Les travaux de recherche de l'équipe "Microenvironnement, signalisation et cancer" publiés dans la revue Nature Communications

Équipe de chercheurs

Grâce à la mise en lumière d'une protéine impliquée dans le processus métastatique du mélanome, l'équipe de recherche "Microenvironnement, signalisation et cancer" du C3M (centre méditerranéen de médecine moléculaire) dirigée par Sophie Tartare-Deckert, directeur de recherche Inserm, vient de voir ses travaux de recherche publiés dans la prestigieuse revue Nature Communications.

 

L'aspect le plus dangereux d'un cancer en développement est qu'il peut acquérir la capacité de sortir du tissu où il s'est initialement formé (tumeur primaire), se disséminer et atteindre d'autres organes pour y développer de nouvelles tumeurs appelées métastases. Les métastases sont responsables d'environ 90% des décès causés par le cancer.

La dissémination métastatique implique une série d'événements biologiques dans lesquels la cellule cancéreuse s'enfuit de la tumeur primaire, pénètre dans la circulation sanguine et la quitte pour former à distance des métastases dans de nouveaux organes. La sortie de la cellule cancéreuse à travers la paroi des vaisseaux sanguins est une étape critique de ce processus qui nécessite une communication étroite entre des facteurs sécrétés par la cellule tumorale et les cellules endothéliales tapissant la paroi interne des vaisseaux.

Les travaux de recherche de l'équipe "Micro-environnement, signalisation et cancer" ont mis en lumière un nouvel acteur impliqué dans le processus métastatique : la protéine SPARC. Cette dernière est une protéine abondamment produite et sécrétée par les cellules de cancers agressifs comme le mélanome, le cancer de la peau le plus dangereux de part son fort potentiel métastatique et sa résistance aux traitements anticancéreux. L'équipe de Sophie Tartere-Deckert a découvert le rôle de SPARC dans le passage des cellules de mélanome du sang vers les organes en provoquant l'ouverture des jonctions endothéliales vasculaires ce qui facilite la traversée des cellules cancéreuses et la formation de métastases au niveau du poumon.

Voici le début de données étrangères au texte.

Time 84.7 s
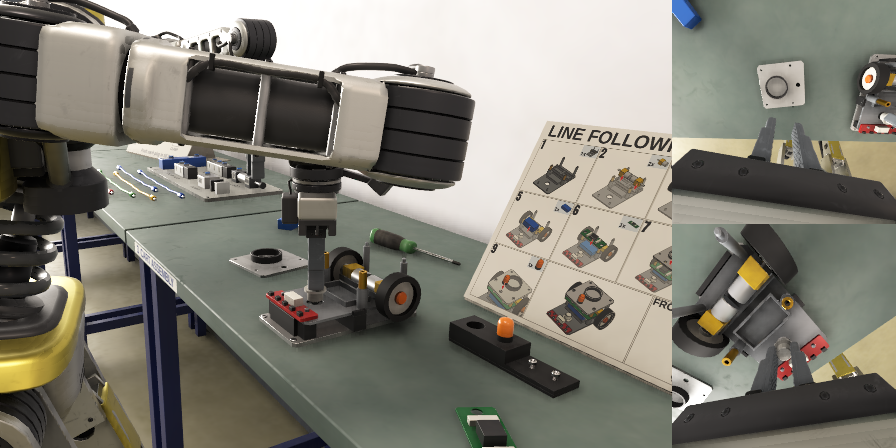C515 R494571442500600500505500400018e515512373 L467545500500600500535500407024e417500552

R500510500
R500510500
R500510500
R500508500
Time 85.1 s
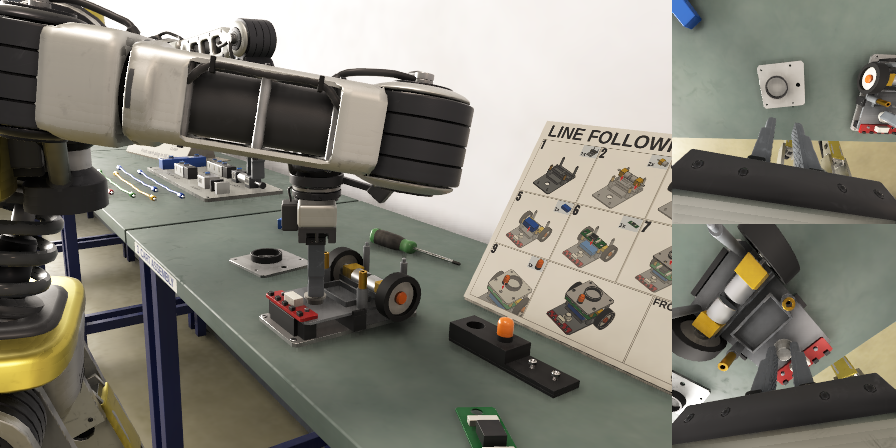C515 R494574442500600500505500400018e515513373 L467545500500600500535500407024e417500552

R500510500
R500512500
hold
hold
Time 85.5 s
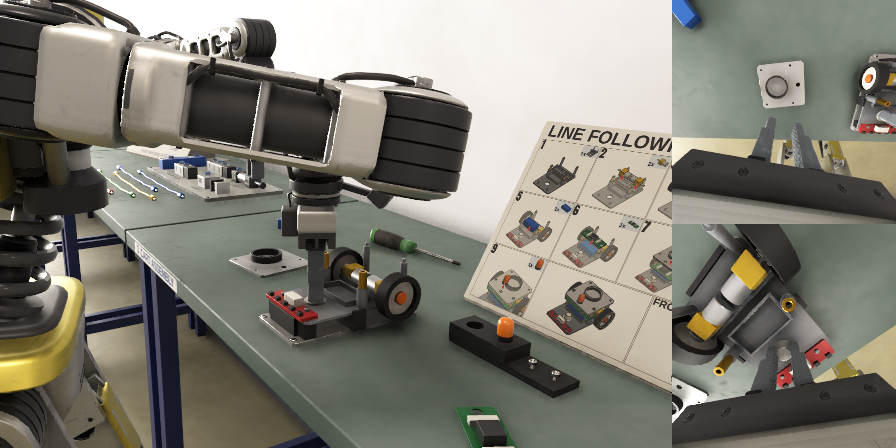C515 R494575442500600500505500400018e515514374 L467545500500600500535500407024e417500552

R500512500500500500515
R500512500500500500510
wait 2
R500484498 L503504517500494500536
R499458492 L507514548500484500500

Cette découverte va permettre de développer de nouvelles stratégies à base de biomédicaments capables de bloquer cette fonction tumorale de SPARC et ainsi améliorer l'arsenal thérapeutique contre ce cancer métastatique dévastateur.

Ce travail de recherche s'est fait en collaboration entre l'équipe "Microenvironnement, signalisation et cancer" du C3M, le centre de recherche contre le cancer de Marseille (équipe du Pr JP Borg), le service de dermatologie du CHU de Nice (Pr JP Lacour) et le laboratoire central d'anatomie et de cytologie pathologique (Dr Ambrosetti et Pr JF Michiels).